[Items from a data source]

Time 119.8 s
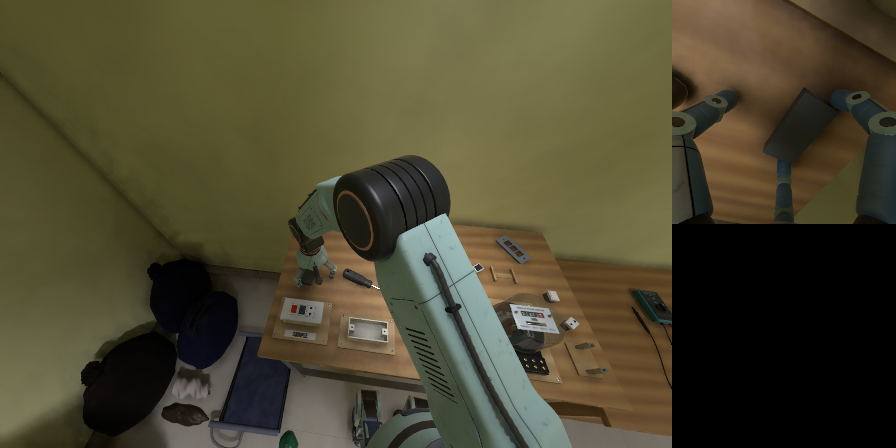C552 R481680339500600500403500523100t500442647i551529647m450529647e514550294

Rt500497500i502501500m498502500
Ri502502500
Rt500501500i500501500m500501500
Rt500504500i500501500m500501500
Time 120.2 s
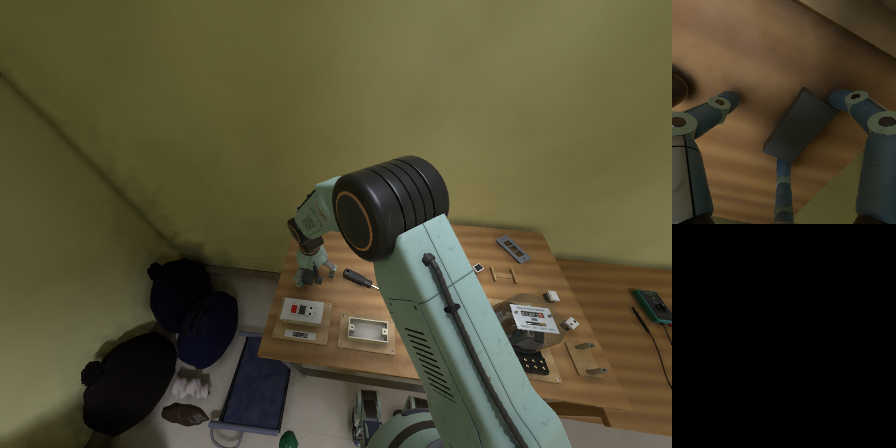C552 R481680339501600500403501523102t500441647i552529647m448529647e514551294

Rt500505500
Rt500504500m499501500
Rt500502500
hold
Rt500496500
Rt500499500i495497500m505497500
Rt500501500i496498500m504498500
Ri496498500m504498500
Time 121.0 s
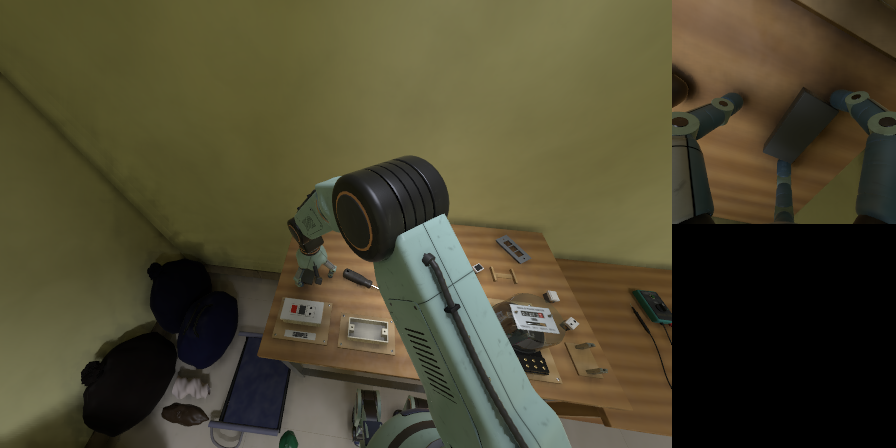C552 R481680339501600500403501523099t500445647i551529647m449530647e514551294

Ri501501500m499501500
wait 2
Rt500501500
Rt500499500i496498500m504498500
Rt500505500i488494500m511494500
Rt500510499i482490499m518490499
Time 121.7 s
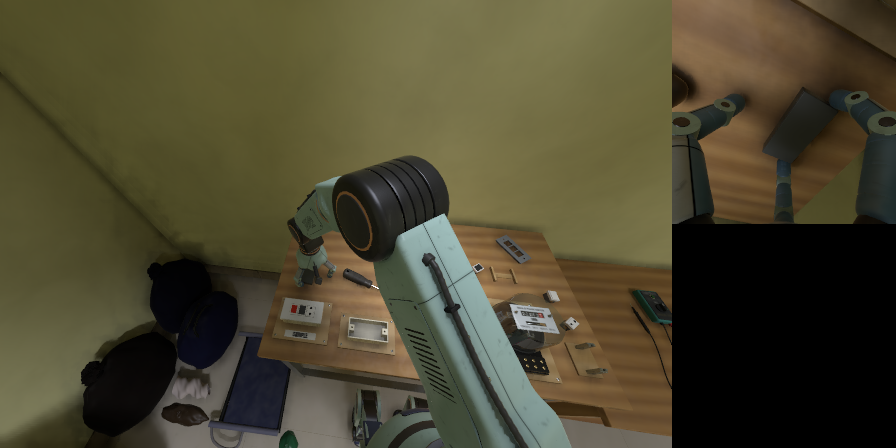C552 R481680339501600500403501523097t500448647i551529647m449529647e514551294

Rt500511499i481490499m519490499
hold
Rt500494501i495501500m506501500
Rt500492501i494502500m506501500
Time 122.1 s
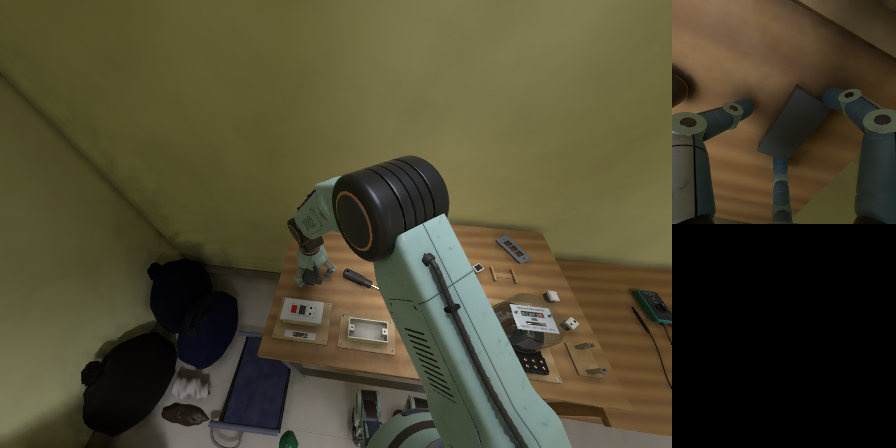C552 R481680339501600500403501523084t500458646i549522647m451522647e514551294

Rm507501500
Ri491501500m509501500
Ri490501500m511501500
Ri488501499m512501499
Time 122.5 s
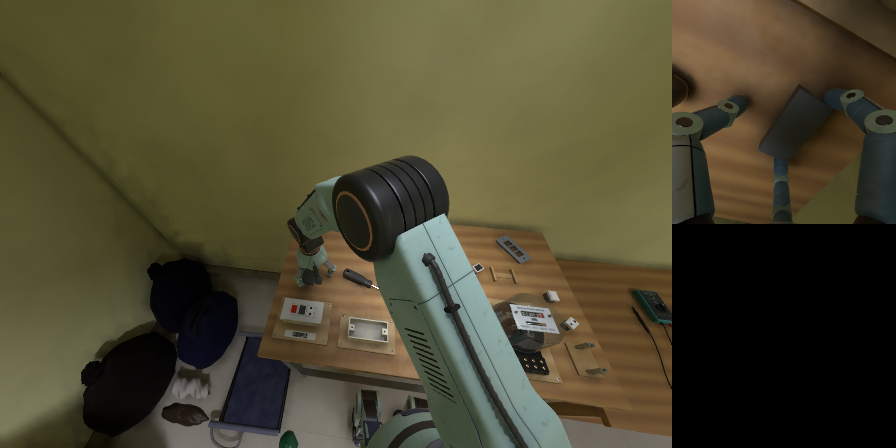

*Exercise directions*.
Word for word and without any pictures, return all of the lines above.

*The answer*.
Time 119.8 s
C552 R481680339500600500403500523100t500442647i551529647m450529647e514550294

Rt500497500i502501500m498502500
Ri502502500
Rt500501500i500501500m500501500
Rt500504500i500501500m500501500
Time 120.2 s
C552 R481680339501600500403501523102t500441647i552529647m448529647e514551294

Rt500505500
Rt500504500m499501500
Rt500502500
hold
Rt500496500
Rt500499500i495497500m505497500
Rt500501500i496498500m504498500
Ri496498500m504498500
Time 121.0 s
C552 R481680339501600500403501523099t500445647i551529647m449530647e514551294

Ri501501500m499501500
wait 2
Rt500501500
Rt500499500i496498500m504498500
Rt500505500i488494500m511494500
Rt500510499i482490499m518490499
Time 121.7 s
C552 R481680339501600500403501523097t500448647i551529647m449529647e514551294

Rt500511499i481490499m519490499
hold
Rt500494501i495501500m506501500
Rt500492501i494502500m506501500
Time 122.1 s
C552 R481680339501600500403501523084t500458646i549522647m451522647e514551294

Rm507501500
Ri491501500m509501500
Ri490501500m511501500
Ri488501499m512501499
Time 122.5 s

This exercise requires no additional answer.